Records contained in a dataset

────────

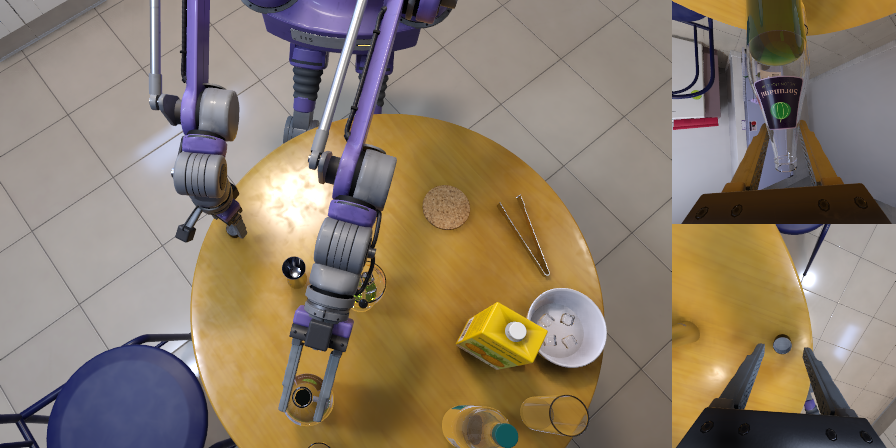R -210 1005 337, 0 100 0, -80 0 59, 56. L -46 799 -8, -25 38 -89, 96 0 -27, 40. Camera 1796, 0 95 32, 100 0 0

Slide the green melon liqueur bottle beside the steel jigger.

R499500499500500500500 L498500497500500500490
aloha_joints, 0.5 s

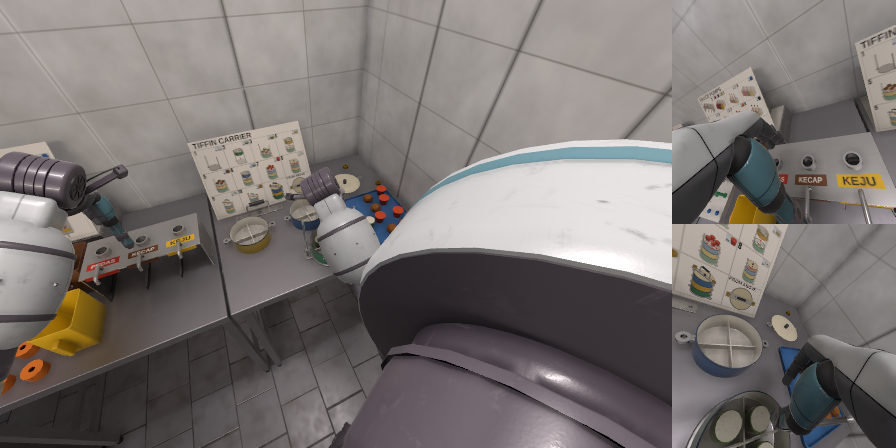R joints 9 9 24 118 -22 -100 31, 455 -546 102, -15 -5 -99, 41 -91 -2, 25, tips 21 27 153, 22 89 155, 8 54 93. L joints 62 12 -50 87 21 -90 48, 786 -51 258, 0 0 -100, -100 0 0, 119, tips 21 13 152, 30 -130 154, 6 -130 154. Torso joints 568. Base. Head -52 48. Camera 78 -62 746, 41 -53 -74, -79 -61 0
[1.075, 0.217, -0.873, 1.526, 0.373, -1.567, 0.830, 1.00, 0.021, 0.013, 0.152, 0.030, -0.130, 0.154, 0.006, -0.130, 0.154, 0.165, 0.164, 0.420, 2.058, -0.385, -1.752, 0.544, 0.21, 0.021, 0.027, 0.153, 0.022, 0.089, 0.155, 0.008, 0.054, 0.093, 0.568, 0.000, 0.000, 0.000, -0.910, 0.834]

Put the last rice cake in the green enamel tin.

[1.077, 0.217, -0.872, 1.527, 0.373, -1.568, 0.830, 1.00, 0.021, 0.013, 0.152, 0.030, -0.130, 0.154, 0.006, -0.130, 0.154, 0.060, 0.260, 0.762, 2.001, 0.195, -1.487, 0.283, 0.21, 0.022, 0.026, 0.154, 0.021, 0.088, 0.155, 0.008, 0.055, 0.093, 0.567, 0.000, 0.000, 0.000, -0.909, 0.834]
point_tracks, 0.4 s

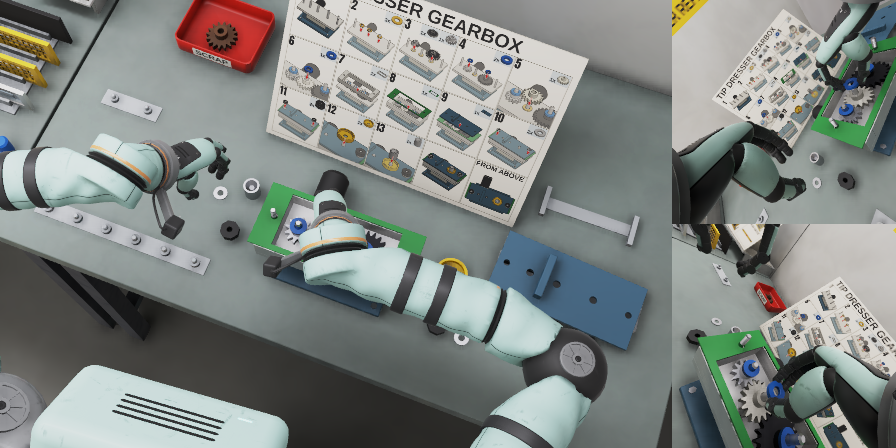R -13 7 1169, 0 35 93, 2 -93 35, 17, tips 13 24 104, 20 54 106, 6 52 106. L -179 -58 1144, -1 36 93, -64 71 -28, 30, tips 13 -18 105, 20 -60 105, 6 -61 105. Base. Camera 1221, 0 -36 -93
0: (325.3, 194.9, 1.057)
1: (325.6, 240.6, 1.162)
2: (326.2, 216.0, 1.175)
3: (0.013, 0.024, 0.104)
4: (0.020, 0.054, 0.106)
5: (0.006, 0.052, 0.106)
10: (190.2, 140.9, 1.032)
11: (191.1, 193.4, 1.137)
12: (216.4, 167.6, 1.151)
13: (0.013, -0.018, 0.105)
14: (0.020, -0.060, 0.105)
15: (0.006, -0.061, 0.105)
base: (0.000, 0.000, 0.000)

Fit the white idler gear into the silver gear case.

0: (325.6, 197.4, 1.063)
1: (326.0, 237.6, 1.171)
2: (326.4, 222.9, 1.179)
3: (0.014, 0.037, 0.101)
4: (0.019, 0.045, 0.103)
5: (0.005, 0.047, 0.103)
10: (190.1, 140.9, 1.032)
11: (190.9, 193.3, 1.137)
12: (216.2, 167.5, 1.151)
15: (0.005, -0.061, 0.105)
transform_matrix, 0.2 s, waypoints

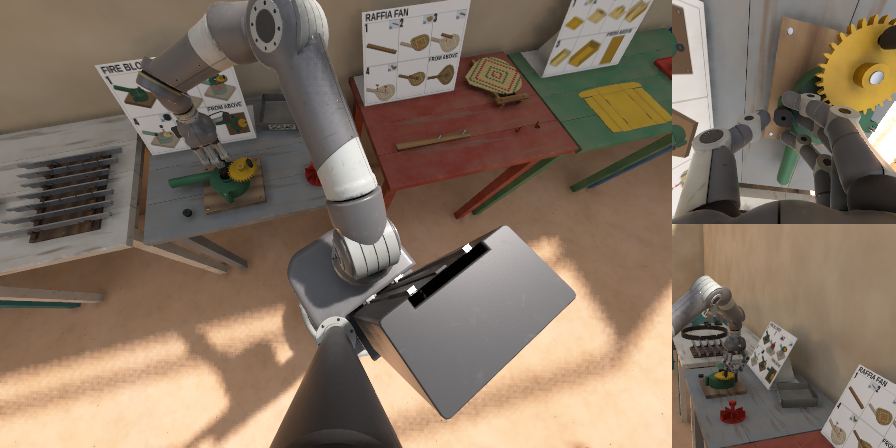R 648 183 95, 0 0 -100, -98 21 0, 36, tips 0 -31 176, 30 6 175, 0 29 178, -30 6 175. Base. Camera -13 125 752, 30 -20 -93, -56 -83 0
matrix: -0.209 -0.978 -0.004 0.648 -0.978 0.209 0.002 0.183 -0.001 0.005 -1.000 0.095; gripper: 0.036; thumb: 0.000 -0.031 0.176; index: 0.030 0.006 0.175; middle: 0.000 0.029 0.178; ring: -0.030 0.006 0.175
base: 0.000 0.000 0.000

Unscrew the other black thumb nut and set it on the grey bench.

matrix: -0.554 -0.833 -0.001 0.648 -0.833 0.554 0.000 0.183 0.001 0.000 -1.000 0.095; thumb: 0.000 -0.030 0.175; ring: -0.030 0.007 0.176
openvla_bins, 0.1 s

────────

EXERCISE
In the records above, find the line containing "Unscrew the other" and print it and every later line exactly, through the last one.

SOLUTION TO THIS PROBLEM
Unscrew the other black thumb nut and set it on the grey bench.

matrix: -0.554 -0.833 -0.001 0.648 -0.833 0.554 0.000 0.183 0.001 0.000 -1.000 0.095; thumb: 0.000 -0.030 0.175; ring: -0.030 0.007 0.176
openvla_bins, 0.1 s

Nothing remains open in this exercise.